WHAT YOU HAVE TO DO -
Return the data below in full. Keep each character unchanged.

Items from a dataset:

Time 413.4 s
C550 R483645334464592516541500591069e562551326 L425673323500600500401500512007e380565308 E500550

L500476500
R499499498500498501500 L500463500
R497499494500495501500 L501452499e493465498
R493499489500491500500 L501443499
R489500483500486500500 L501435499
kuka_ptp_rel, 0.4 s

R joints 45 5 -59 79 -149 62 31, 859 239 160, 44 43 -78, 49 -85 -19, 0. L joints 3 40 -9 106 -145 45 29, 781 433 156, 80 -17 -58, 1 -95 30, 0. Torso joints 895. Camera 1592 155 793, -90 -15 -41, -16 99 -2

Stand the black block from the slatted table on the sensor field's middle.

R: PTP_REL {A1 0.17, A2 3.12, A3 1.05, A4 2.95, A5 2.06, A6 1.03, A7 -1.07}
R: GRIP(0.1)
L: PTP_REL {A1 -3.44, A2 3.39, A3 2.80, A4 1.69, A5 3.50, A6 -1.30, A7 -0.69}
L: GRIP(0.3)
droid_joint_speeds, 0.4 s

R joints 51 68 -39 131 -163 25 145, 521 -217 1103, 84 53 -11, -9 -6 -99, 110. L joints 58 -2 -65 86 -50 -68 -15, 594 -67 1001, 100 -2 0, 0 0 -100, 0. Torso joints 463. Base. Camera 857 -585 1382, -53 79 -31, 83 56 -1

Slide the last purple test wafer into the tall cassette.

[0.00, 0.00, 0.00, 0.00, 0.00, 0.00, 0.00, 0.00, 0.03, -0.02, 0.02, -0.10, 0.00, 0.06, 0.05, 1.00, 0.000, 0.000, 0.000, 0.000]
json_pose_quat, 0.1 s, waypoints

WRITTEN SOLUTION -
Time 413.4 s
C550 R483645334464592516541500591069e562551326 L425673323500600500401500512007e380565308 E500550

L500476500
R499499498500498501500 L500463500
R497499494500495501500 L501452499e493465498
R493499489500491500500 L501443499
R489500483500486500500 L501435499
kuka_ptp_rel, 0.4 s

R joints 45 5 -59 79 -149 62 31, 859 239 160, 44 43 -78, 49 -85 -19, 0. L joints 3 40 -9 106 -145 45 29, 781 433 156, 80 -17 -58, 1 -95 30, 0. Torso joints 895. Camera 1592 155 793, -90 -15 -41, -16 99 -2

Stand the black block from the slatted table on the sensor field's middle.

R: PTP_REL {A1 0.17, A2 3.12, A3 1.05, A4 2.95, A5 2.06, A6 1.03, A7 -1.07}
R: GRIP(0.1)
L: PTP_REL {A1 -3.44, A2 3.39, A3 2.80, A4 1.69, A5 3.50, A6 -1.30, A7 -0.69}
L: GRIP(0.3)
droid_joint_speeds, 0.4 s

R joints 51 68 -39 131 -163 25 145, 521 -217 1103, 84 53 -11, -9 -6 -99, 110. L joints 58 -2 -65 86 -50 -68 -15, 594 -67 1001, 100 -2 0, 0 0 -100, 0. Torso joints 463. Base. Camera 857 -585 1382, -53 79 -31, 83 56 -1

Slide the last purple test wafer into the tall cassette.

[0.00, 0.00, 0.00, 0.00, 0.00, 0.00, 0.00, 0.00, 0.03, -0.02, 0.02, -0.10, 0.00, 0.06, 0.05, 1.00, 0.000, 0.000, 0.000, 0.000]
json_pose_quat, 0.1 s, waypoints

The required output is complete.